Scientific classification
- Kingdom: Animalia
- Phylum: Chordata
- Class: Actinopterygii
- Order: Blenniiformes
- Family: Pomacentridae
- Genus: Azurina
- Species: C. chrysura
- Binomial name: Chromis chrysura (Bliss, 1883)
- Synonyms: Dascyllus isharae P. J. Schmidt, 1931 Chromis isharae P. J. Smith, 1931 Siphonochromis lepidostethicus Fowler, 1946 Lepicephalochromis westalli Whitley, 1964

= Chromis chrysura =

- Authority: (Bliss, 1883)
- Conservation status: LC
- Synonyms: Dascyllus isharae P. J. Schmidt, 1931, Chromis isharae P. J. Smith, 1931 Siphonochromis lepidostethicus Fowler, 1946, Lepicephalochromis westalli Whitley, 1964

Species of Fish

Chromis chrysura, the stout chromis, is a diurnal species of damselfish belonging to the genus Chromis.

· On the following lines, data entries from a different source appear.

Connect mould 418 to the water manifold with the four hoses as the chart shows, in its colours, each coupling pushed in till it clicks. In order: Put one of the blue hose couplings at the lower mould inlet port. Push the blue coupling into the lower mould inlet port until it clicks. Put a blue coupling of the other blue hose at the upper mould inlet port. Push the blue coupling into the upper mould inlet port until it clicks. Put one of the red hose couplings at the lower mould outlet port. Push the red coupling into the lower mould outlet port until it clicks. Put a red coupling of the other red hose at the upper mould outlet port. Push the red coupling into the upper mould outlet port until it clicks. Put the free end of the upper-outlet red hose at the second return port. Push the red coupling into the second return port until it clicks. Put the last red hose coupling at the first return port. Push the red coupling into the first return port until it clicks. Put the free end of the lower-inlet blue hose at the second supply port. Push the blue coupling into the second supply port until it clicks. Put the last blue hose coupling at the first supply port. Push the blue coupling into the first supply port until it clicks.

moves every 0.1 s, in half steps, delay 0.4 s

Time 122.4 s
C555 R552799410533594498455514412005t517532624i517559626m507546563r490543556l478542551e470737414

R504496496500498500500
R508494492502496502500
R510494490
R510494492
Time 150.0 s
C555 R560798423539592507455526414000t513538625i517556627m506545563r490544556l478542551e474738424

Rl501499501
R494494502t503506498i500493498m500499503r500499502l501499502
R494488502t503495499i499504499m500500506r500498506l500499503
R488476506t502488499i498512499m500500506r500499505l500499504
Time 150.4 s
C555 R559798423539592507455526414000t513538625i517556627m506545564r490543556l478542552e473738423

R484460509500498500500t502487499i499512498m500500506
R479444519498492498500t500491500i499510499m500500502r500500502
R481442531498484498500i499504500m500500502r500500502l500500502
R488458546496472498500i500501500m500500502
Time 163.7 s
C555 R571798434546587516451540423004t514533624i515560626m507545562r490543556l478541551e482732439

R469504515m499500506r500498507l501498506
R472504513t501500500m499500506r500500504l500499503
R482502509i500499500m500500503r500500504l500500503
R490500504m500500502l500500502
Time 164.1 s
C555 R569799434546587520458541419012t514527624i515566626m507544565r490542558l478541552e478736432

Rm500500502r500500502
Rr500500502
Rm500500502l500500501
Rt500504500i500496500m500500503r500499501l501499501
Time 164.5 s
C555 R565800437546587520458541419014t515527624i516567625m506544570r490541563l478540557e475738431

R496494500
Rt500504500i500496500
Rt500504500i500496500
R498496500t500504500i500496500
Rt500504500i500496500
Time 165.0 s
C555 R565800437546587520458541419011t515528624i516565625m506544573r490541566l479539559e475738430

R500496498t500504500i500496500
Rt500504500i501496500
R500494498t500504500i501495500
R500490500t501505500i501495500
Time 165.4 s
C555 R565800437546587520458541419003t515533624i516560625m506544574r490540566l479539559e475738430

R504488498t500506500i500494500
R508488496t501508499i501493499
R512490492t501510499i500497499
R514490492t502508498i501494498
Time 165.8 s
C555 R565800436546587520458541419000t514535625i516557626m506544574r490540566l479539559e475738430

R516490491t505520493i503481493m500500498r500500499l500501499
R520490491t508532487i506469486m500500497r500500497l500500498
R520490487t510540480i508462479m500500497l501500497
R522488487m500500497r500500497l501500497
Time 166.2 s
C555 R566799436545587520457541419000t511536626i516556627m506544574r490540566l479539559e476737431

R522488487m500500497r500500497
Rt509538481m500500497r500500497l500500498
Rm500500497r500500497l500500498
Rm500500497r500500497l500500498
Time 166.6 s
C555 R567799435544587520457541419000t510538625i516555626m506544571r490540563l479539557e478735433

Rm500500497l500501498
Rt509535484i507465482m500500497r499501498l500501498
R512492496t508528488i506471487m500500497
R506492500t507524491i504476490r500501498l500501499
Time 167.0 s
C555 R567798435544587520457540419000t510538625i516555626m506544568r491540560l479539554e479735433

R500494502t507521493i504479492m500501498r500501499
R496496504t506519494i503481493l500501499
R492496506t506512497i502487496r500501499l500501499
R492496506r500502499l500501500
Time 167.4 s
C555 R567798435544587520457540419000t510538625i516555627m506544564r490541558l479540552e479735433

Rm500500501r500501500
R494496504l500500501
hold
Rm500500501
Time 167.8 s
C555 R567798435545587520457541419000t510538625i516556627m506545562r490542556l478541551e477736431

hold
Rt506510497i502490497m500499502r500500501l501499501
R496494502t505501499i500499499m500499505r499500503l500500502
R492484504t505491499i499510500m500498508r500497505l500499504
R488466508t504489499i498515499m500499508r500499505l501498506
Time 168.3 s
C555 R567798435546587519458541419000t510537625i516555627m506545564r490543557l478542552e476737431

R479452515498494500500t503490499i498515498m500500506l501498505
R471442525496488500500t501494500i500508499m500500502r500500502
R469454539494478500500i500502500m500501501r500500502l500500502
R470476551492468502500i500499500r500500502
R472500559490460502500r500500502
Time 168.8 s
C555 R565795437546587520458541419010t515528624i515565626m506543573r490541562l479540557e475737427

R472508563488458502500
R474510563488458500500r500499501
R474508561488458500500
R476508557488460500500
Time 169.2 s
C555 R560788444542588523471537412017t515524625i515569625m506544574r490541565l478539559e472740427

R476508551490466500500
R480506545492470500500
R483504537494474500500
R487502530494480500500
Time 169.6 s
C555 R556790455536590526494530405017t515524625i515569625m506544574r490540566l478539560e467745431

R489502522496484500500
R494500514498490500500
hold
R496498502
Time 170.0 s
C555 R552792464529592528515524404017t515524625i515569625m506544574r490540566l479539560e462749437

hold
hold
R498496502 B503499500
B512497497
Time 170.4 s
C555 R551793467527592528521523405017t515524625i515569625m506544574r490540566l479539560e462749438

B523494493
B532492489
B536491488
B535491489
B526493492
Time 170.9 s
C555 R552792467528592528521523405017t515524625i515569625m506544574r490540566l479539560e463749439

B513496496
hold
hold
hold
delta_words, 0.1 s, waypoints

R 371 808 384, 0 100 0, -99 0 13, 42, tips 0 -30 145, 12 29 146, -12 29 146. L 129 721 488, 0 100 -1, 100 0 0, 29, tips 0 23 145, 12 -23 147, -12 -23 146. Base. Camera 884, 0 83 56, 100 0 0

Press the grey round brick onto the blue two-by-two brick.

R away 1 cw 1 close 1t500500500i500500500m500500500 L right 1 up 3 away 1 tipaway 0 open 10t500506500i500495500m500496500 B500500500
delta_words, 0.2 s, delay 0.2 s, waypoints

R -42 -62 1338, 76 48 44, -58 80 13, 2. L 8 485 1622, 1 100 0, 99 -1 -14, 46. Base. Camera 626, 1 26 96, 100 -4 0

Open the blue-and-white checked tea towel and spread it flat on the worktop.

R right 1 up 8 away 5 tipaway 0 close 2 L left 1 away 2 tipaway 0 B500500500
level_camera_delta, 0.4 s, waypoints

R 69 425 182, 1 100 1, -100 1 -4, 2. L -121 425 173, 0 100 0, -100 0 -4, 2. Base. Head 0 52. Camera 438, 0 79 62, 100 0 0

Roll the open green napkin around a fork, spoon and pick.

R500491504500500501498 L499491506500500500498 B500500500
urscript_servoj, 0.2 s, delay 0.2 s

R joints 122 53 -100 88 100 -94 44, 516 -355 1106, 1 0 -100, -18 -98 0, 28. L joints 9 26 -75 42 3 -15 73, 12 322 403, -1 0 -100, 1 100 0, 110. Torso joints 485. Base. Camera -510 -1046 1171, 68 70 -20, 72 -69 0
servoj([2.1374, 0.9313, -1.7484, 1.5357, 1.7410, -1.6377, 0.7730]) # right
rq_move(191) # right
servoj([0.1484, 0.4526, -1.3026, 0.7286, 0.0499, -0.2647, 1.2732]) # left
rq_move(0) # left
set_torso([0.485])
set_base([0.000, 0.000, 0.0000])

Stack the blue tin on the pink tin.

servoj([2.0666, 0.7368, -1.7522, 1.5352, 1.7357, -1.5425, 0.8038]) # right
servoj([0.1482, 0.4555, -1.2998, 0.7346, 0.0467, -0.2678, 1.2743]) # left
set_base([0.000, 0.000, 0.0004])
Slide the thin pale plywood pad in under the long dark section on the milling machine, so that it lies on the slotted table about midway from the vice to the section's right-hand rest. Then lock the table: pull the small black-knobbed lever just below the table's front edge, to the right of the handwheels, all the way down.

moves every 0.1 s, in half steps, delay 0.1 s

Several isolated populations of the species have been found. The first is in Taiwan, the Ryukyu Islands and Southern Japan, the second one lies in the Coral Sea in New Caledonia, Vanuatu, Fiji, and Eastern Australia, and the third one lies in the Western Indian Ocean in Mauritius and Réunion. It is also found in the Philippines and is possibly found in India. It inhabits outer coral or rocky reefs. It usually forms large aggregations in shallow waters and feeds on zooplankton. It is oviparous, and the males of the species guard and aerate the eggs.